The Ferelden paused, fingers clenched on the blade. "I... suppose that might have been true. He... he even joined the King's Army after me, when he was of age. Even used the same weapons. Maker, if Carver were here with us... the Hawke family would have owned Kirkwall by now. Or at least we would have, if his personality weren't so big an obstacle. He could never stay out of trouble. And he wasn't as warm and fuzzy as I am."

"Hey now, you're warm when you want to be...maybe not so much fuzzy, but you try."

"He just... needed time getting used to things, getting used to people. The moves from town to town were hard on him. But he had his soft side, and a big heart. You and Isabela would have driven him up the wall, I bet, but I could see him getting along with Fenris and Sebastian... eventually." She looked up sighed wistfully, as though the words and memories were lifted burden as they passed through her mind and out her scarred lips . "That would have been so wonderful. All my boys here with me, together."

The dwarf raised a brow. "Your boys, Hawke?"

"Varric, come on, now. You're all kind of my boys."

"Yeah, I guess we are." Varric stepped closer, a firm grip on Hawke's shoulder. "You know, Hawke, in a way... you are a knight, to all of us. You're always protecting people, being charitable and courteous. You even fought that dragon in the Bone Pit!"

"That's true. I guess all that's left on my knightly to-do list is to rescue a prince from a tower."

"Huh, well... next time I need to avoid to Guild, I could put on a crown while you carry me away."

"Oh, Varric," Hawke laughed softly, "thank you. This... this helped."
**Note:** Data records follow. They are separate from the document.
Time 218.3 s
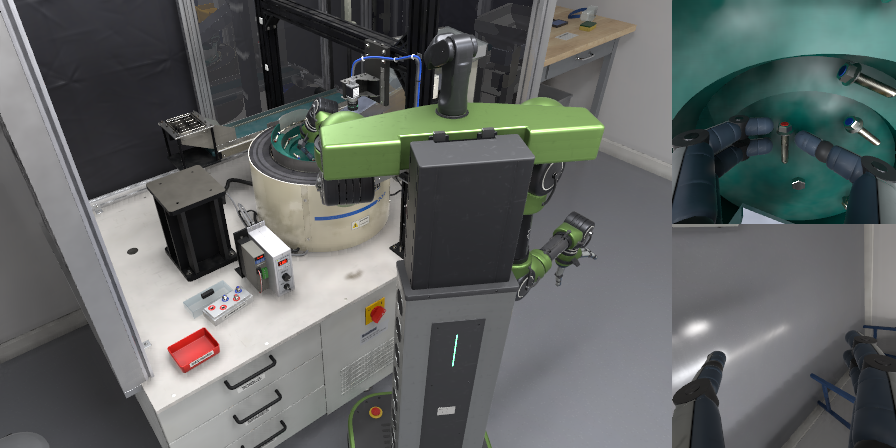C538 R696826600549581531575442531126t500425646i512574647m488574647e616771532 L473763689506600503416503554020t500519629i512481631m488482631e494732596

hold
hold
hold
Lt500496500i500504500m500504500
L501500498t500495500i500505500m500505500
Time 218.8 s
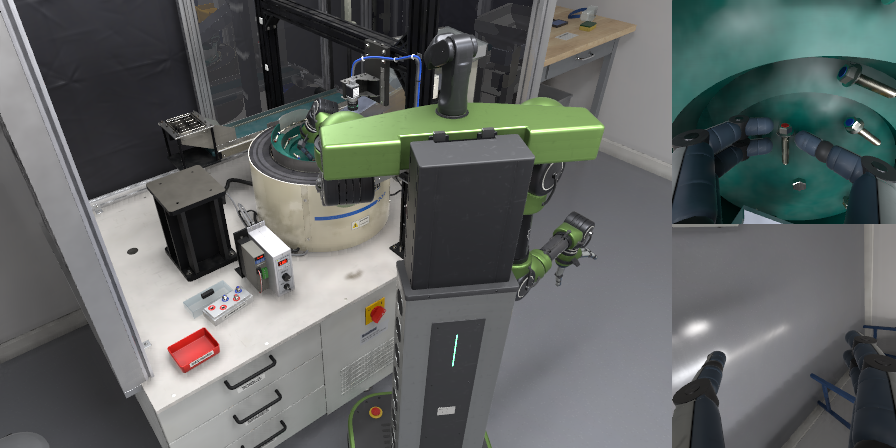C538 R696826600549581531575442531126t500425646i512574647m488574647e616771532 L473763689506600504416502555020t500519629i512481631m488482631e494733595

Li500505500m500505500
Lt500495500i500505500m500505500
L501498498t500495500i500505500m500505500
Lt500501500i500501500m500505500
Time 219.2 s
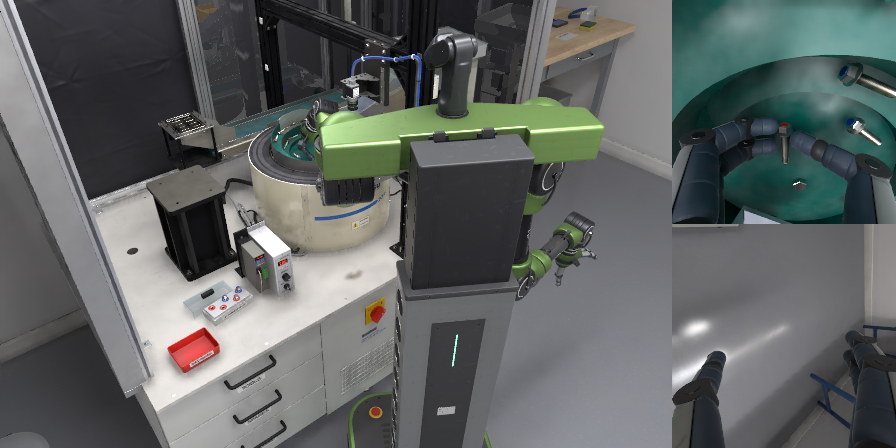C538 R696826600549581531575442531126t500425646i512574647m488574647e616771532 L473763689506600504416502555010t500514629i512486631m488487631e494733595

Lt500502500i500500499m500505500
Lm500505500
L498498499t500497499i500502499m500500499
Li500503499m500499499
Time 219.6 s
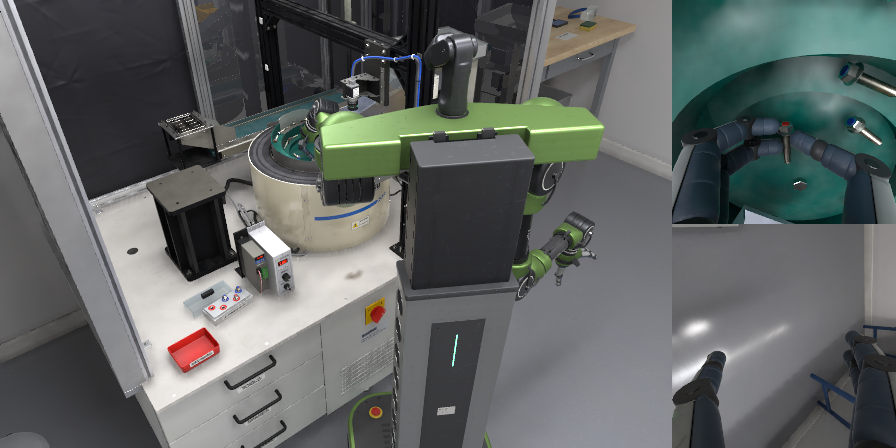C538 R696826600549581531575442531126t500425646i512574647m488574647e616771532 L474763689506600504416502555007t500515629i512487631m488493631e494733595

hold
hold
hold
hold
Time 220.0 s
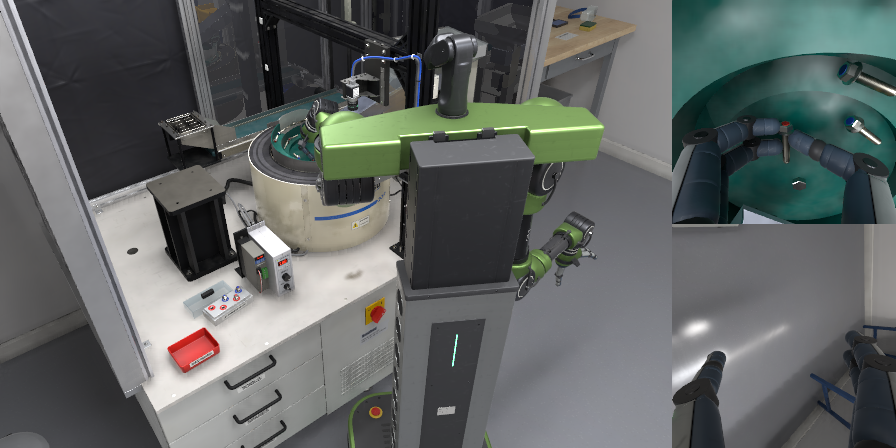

"Hey, anytime," he said as he looked at the sword and ran a finger through the hilt. "I can feel some indentations here, like someone wrote on it, but it's all burned up."

"Remember how I said we each had one? Father carved our names into them so we wouldn't fight. But when we returned to Lothering, the house was already catching fire. I tried to save what I could, what we needed... I only happened upon this one." Varric squinted at the hilt, trying to find a letter, any small character to imply the remnants of a name. Meeting his confused glance as he looked up, she loosened her shoulder, breathed deeply, and continued, "I... choose to believe this one is Carver's. We could barely take anything with us when the Darkspawn attacked, and we had to leave his bo... it's all I have left of him. I like to bring it with me when I travel. It's like... I have some small piece of him with me. I suppose that's rather silly."

"No, Hawke, that's not silly at all."

"How could you even tell this held any value? I'm grateful, but to anyone else, it's just a burned up old toy. Anyone else would have thrown it out, as Gamlen would have."

The light in the fireplace flickered, and Bianca's shadow crept farther along Varric's shoulder. "I just have an eye for these things."